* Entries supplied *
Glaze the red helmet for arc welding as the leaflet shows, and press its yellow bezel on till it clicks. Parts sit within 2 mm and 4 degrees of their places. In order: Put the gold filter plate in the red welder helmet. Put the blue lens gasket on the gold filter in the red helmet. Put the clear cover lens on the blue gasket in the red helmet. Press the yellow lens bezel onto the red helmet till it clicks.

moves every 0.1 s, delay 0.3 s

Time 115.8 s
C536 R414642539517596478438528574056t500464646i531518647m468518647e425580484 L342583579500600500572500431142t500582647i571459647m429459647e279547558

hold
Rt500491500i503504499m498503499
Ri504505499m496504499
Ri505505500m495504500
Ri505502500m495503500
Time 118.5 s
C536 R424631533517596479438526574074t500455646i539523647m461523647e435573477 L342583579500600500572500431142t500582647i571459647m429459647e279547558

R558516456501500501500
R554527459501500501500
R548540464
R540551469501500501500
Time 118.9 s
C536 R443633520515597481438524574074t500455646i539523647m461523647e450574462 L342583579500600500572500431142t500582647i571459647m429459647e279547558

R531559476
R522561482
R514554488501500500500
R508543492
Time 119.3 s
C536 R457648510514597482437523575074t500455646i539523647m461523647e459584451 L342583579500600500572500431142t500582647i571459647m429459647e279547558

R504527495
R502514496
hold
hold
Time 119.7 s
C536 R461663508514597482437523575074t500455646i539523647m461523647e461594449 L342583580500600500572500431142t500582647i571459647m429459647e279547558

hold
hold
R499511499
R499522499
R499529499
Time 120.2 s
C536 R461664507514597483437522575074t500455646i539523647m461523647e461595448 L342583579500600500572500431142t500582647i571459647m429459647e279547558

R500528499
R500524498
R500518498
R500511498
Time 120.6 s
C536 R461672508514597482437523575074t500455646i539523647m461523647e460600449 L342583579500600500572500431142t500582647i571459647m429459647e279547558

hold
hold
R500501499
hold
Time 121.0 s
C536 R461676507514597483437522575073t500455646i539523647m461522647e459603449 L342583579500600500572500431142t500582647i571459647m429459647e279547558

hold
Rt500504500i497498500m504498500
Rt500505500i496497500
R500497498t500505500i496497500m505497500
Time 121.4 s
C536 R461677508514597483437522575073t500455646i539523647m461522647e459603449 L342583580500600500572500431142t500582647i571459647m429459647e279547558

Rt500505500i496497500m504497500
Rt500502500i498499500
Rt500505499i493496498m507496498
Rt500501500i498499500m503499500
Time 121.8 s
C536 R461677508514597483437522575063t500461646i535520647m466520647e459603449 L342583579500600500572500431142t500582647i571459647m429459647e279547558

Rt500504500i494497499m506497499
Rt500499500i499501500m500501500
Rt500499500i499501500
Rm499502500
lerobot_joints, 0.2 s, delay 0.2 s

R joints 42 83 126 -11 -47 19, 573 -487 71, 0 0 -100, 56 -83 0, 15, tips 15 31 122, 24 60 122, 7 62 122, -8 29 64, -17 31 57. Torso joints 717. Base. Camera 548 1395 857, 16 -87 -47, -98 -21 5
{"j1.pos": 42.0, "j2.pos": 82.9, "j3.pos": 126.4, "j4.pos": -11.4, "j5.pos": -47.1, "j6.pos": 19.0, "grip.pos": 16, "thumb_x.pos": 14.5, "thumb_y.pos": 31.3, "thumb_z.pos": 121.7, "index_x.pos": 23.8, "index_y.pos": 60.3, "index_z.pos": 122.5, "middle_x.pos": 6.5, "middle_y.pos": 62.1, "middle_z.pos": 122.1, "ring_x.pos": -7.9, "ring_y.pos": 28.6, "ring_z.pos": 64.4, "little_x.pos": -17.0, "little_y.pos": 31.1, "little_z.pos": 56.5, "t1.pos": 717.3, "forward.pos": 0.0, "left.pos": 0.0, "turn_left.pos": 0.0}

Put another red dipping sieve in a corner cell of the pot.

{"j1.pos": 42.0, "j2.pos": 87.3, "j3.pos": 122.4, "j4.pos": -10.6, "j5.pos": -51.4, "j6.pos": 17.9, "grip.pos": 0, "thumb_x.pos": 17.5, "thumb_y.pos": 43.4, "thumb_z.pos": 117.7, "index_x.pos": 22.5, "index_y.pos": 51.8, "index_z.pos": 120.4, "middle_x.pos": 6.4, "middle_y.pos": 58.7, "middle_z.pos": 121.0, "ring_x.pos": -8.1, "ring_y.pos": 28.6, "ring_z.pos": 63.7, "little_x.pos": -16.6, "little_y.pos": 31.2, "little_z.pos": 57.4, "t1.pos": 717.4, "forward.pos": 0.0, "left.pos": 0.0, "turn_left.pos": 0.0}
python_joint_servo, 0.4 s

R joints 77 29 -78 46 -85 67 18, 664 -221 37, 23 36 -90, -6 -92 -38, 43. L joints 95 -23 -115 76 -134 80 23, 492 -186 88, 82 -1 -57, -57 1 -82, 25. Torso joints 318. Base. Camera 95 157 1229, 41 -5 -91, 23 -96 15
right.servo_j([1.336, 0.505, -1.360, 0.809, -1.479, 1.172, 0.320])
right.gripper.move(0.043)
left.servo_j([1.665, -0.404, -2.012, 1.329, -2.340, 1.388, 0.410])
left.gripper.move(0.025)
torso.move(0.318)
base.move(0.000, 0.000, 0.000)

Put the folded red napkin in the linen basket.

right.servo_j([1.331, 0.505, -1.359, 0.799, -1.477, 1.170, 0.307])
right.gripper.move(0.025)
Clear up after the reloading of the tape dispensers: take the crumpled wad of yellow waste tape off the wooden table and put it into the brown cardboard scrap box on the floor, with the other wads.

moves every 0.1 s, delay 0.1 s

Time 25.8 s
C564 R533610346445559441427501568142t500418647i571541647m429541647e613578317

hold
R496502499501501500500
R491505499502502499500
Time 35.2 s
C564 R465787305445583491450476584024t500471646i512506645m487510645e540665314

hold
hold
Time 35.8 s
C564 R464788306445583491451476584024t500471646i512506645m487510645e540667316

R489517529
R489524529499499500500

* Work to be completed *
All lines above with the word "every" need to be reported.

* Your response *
moves every 0.1 s, delay 0.3 s
moves every 0.1 s, delay 0.1 s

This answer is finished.